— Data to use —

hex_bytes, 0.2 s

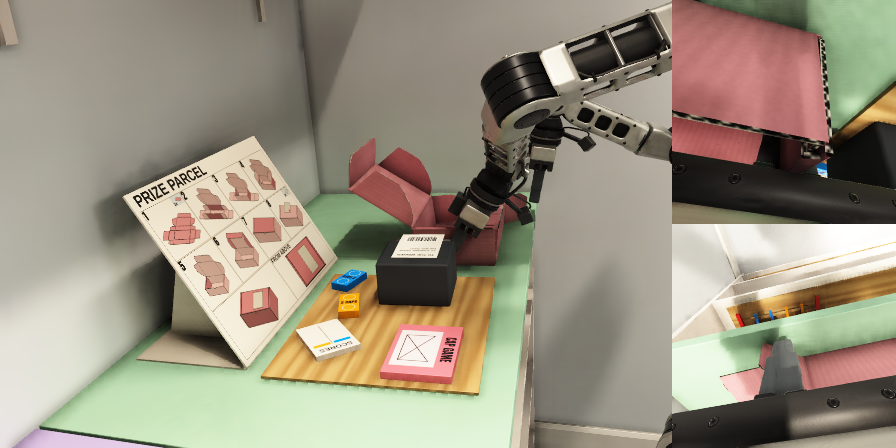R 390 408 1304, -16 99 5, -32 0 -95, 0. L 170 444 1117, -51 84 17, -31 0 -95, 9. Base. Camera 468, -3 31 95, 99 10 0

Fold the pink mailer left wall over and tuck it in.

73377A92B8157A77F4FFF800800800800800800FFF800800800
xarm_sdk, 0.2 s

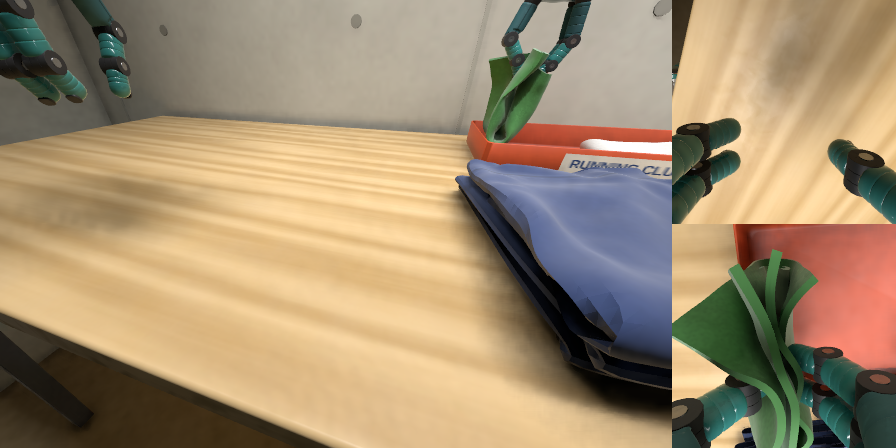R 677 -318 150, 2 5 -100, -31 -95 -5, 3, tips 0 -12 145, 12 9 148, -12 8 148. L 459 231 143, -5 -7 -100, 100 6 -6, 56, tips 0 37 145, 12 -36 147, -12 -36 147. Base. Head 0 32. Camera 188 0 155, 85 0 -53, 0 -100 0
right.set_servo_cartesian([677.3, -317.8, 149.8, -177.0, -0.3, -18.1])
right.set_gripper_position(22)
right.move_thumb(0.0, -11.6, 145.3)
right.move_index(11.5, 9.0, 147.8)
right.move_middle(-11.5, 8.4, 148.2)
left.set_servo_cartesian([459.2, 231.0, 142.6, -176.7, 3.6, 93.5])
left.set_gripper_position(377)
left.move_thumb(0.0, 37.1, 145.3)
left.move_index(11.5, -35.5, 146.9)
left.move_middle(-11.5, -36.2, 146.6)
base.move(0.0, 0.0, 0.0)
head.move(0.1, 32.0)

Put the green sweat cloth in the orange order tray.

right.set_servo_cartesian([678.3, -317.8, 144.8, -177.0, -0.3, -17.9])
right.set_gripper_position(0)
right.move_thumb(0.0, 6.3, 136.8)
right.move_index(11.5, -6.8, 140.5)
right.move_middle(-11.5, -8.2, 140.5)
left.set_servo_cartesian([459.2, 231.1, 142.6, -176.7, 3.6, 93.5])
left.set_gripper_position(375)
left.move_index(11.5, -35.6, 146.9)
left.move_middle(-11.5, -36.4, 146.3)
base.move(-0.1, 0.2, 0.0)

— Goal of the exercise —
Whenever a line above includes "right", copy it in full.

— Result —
right.set_servo_cartesian([677.3, -317.8, 149.8, -177.0, -0.3, -18.1])
right.set_gripper_position(22)
right.move_thumb(0.0, -11.6, 145.3)
right.move_index(11.5, 9.0, 147.8)
right.move_middle(-11.5, 8.4, 148.2)
right.set_servo_cartesian([678.3, -317.8, 144.8, -177.0, -0.3, -17.9])
right.set_gripper_position(0)
right.move_thumb(0.0, 6.3, 136.8)
right.move_index(11.5, -6.8, 140.5)
right.move_middle(-11.5, -8.2, 140.5)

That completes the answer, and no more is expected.